One strategy being pursued in parts of Iowa and Illinois, where many farms have underground tile drains that carry runoff directly into nearby rivers and streams, is to strategically construct wetlands where they will intercept this drainage and remove the nitrates before they empty into waterways.
Iowa’s Conservation Reserve Enhancement Program, a joint effort of state and federal agencies and local conservation districts, has found that such strategically placed wetlands remove 40-70 percent of nitrates (and over 90 percent of herbicides) from farm drainage. This pollution trapping not only improves the quality of local waters and the Gulf of Mexico downstream, but the wetlands provide prime habitat for birds and wildlife, opening up recreational opportunities.
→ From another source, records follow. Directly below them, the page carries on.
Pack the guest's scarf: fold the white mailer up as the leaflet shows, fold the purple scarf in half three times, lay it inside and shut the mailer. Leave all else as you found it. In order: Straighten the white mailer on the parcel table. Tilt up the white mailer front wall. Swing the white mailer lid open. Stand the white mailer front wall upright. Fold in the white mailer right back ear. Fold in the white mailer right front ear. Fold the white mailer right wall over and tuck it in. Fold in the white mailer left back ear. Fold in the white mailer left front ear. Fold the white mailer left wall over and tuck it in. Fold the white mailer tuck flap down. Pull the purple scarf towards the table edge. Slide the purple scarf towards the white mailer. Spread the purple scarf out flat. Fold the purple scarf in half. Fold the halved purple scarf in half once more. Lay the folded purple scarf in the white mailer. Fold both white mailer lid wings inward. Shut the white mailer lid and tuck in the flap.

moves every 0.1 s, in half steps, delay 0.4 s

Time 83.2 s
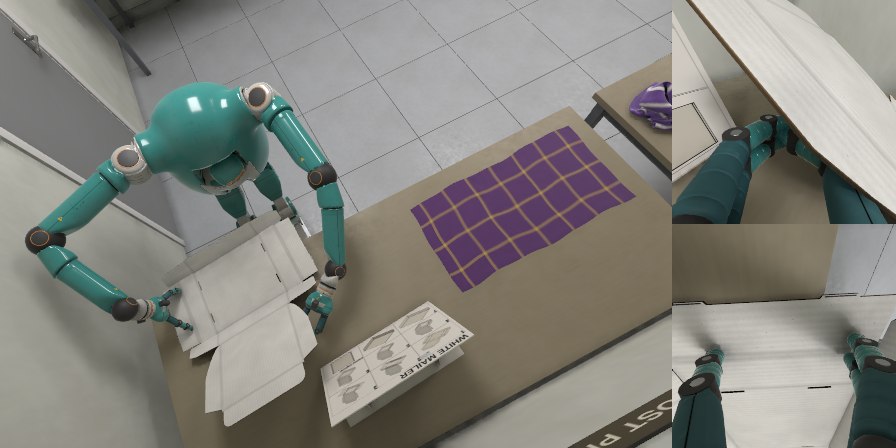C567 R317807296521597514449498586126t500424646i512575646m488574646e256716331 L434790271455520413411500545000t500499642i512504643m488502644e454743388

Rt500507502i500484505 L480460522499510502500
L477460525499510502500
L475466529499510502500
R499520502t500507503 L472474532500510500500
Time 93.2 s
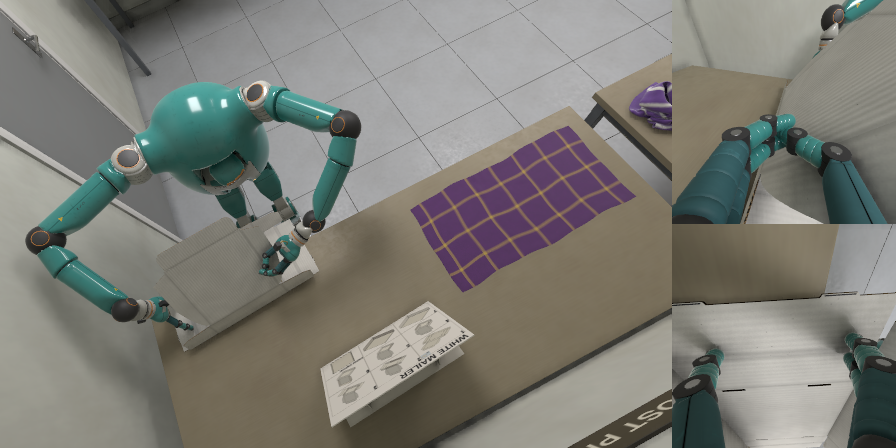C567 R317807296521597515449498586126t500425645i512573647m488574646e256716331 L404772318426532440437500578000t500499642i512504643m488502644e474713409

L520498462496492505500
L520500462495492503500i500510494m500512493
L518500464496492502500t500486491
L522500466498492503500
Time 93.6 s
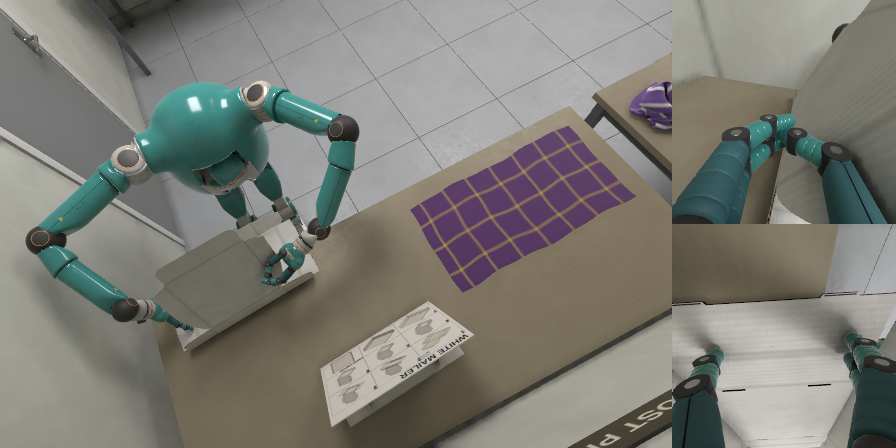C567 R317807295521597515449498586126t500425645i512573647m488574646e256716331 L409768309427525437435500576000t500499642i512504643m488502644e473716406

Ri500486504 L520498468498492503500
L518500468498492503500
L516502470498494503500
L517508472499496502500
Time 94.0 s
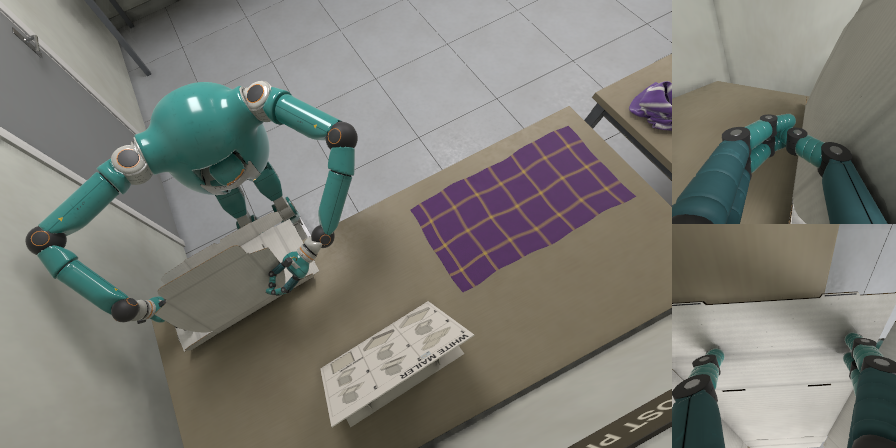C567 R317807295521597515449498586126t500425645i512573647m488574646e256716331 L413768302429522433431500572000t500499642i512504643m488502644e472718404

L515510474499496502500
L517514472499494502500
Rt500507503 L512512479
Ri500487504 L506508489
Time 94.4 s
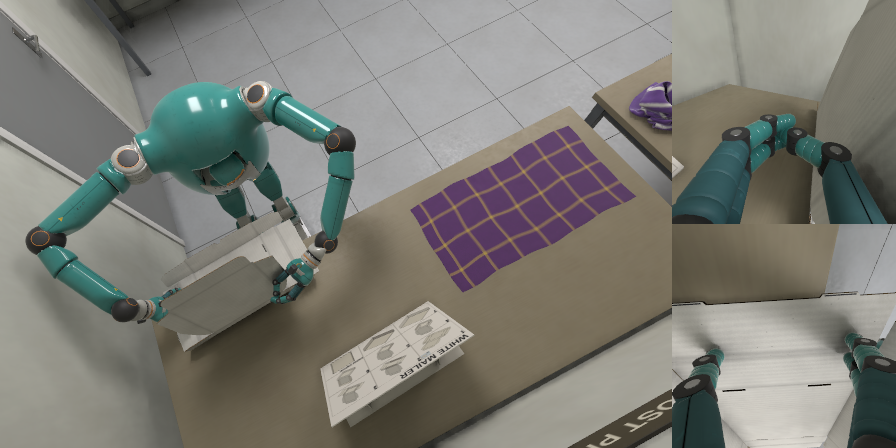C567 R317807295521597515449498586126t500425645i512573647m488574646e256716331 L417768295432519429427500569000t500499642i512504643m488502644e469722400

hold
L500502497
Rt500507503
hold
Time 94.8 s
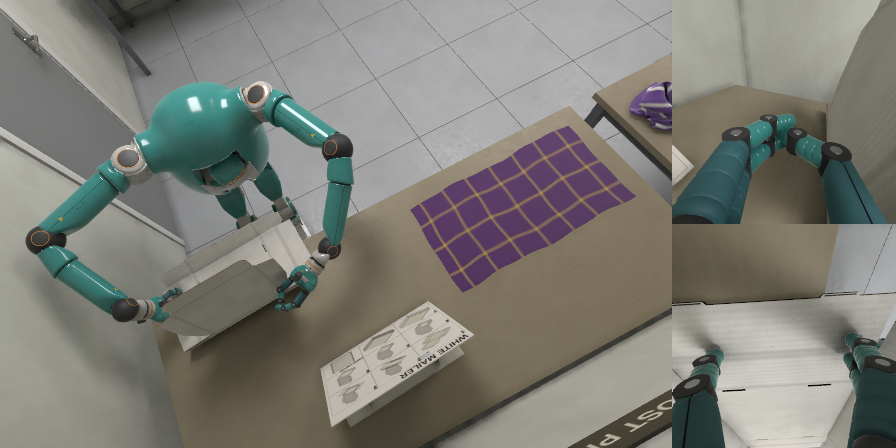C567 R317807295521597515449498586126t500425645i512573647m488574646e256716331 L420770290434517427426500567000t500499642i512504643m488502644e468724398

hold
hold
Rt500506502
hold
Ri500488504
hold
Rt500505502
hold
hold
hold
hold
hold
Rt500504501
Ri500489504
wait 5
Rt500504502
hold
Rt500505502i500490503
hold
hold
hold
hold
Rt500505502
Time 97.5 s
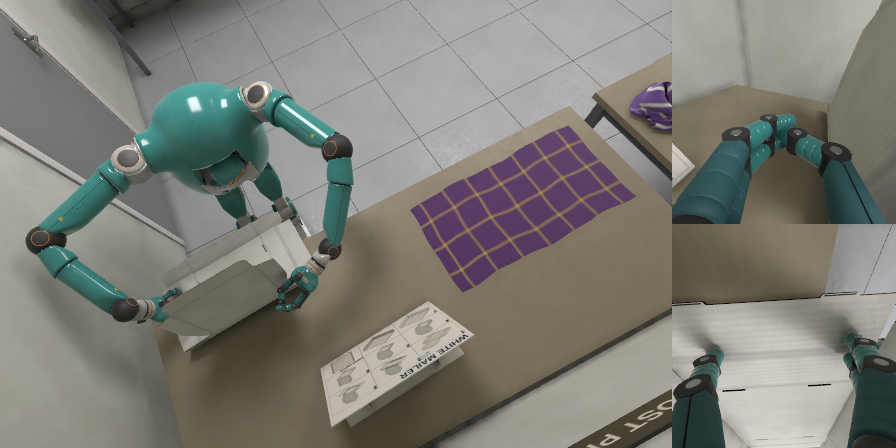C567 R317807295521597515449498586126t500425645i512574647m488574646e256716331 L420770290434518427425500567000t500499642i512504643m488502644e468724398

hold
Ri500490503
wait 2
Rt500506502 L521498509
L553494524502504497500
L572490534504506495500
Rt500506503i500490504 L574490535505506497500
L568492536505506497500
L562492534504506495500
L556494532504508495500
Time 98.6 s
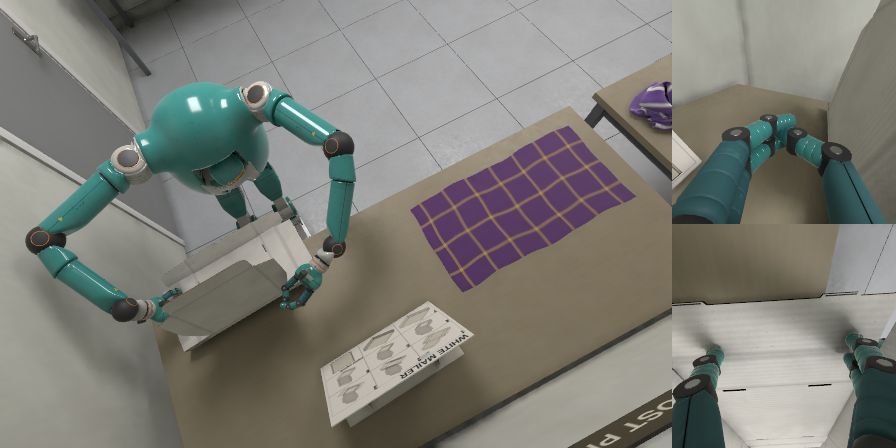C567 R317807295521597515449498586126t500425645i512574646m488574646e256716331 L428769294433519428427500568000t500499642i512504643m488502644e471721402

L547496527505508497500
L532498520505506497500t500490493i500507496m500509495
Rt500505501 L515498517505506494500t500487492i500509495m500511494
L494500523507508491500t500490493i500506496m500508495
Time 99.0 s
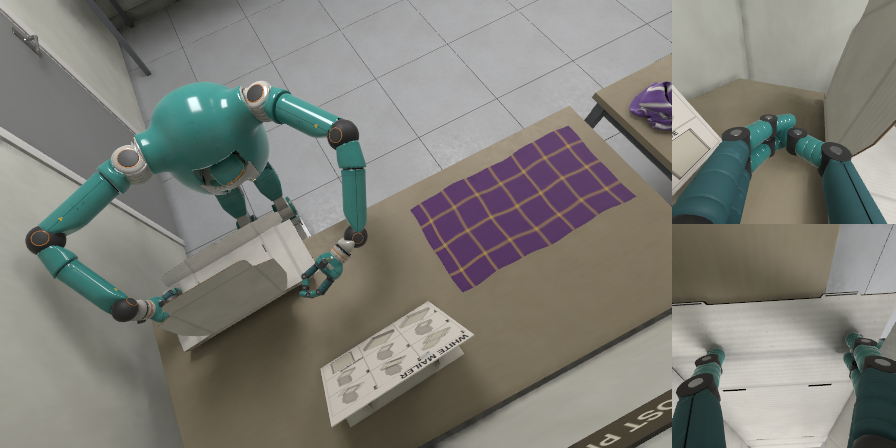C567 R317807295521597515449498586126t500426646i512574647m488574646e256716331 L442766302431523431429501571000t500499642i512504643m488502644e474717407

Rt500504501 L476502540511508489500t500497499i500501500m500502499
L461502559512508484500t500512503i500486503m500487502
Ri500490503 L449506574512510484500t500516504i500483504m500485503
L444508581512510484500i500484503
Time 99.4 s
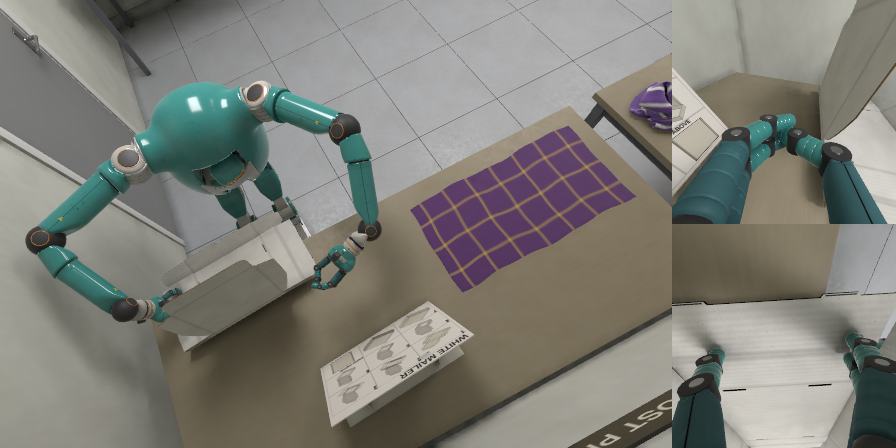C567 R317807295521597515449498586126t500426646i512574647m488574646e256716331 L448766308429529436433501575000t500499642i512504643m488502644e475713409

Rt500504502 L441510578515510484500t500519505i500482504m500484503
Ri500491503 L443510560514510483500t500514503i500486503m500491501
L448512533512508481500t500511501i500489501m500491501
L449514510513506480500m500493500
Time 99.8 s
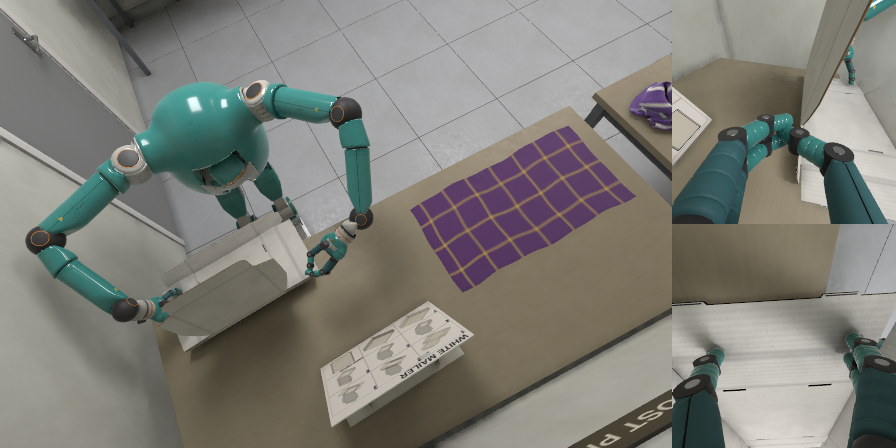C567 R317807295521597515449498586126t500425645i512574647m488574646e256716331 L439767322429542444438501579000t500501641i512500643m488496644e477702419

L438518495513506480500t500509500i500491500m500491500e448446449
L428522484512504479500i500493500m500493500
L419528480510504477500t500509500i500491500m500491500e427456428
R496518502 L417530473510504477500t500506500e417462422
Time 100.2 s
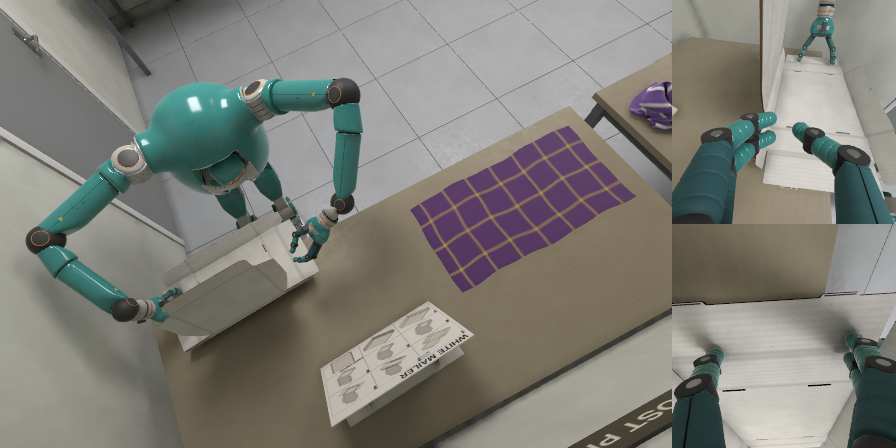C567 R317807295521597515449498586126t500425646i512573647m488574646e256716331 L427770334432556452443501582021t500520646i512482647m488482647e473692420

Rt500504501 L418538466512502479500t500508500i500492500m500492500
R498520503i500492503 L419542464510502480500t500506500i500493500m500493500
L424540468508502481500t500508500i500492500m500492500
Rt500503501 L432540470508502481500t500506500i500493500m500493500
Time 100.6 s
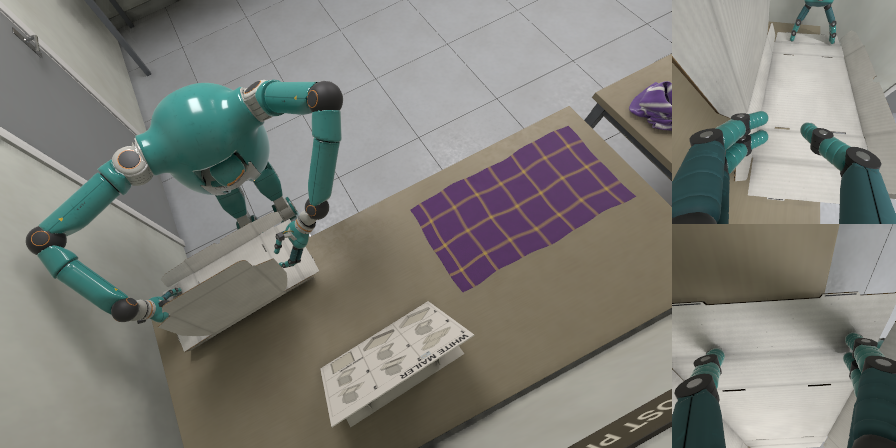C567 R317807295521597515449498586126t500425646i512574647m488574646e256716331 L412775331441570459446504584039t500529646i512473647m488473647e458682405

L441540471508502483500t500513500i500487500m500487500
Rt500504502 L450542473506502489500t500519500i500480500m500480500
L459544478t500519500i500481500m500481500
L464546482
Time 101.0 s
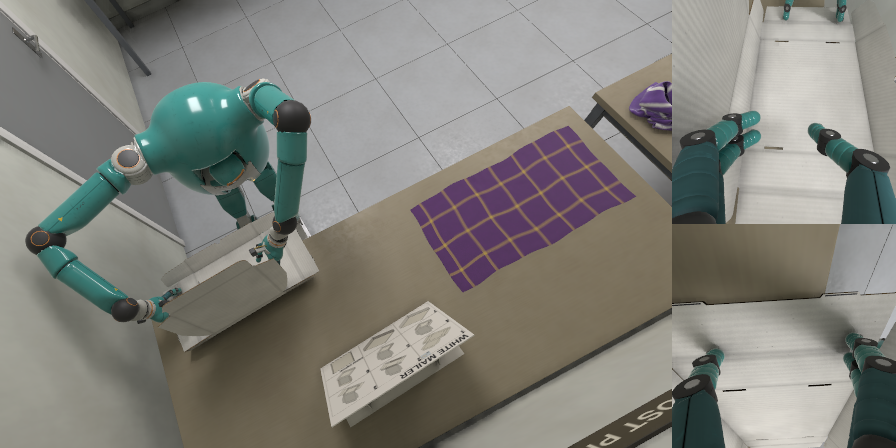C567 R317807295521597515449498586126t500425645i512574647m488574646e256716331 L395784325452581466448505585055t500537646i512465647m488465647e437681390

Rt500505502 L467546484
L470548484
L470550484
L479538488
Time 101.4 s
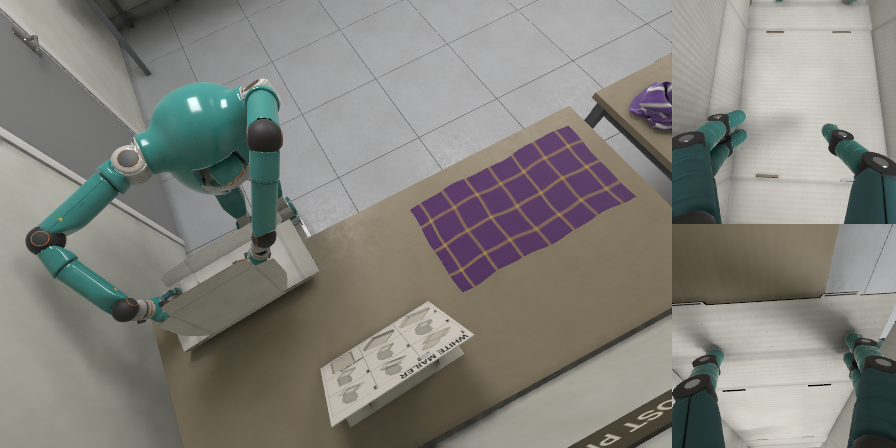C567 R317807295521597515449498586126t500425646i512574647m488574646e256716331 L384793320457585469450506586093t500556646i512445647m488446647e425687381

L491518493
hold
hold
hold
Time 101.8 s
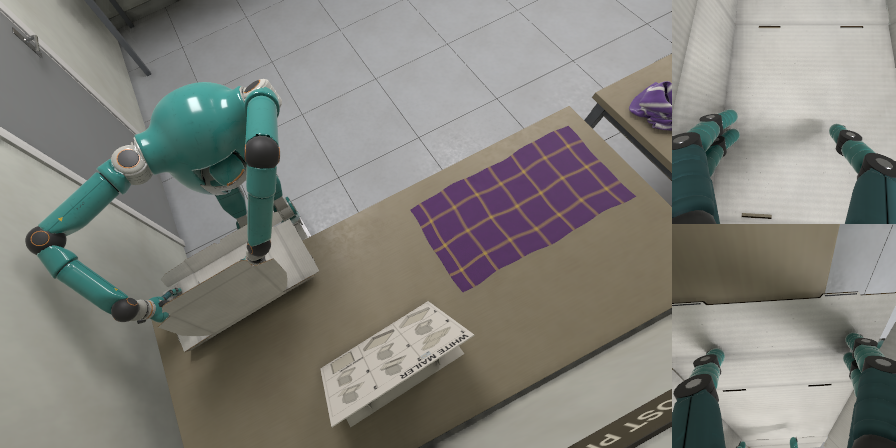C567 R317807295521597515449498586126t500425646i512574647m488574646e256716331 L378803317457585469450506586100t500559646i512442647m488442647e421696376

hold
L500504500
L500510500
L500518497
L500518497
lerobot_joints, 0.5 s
Similarly, the Nature Conservancy and partners are working with farmers in Illinois to build wetlands in places that effectively trap nitrates before they pollute the Mackinaw River, a major tributary of the Illinois River and a source of drinking water for more than 80,000 people.
The Conservancy’s research suggests that a wetland area equal to about 6% of the tiled farm field removes about 50% of the nitrates draining off the field.
Clearly, these and other conservation measures to reduce the influx of nitrates into the rivers and streams of the Mississippi Basin show promise for improving the quality of both local water sources and the Gulf of Mexico downstream.
But until such measures are incentivized and more widely implemented, the aquatic ecosystem and the lucrative fisheries of the Gulf of Mexico will continue to be threatened by the appearance of a dead zone in the peak of summer.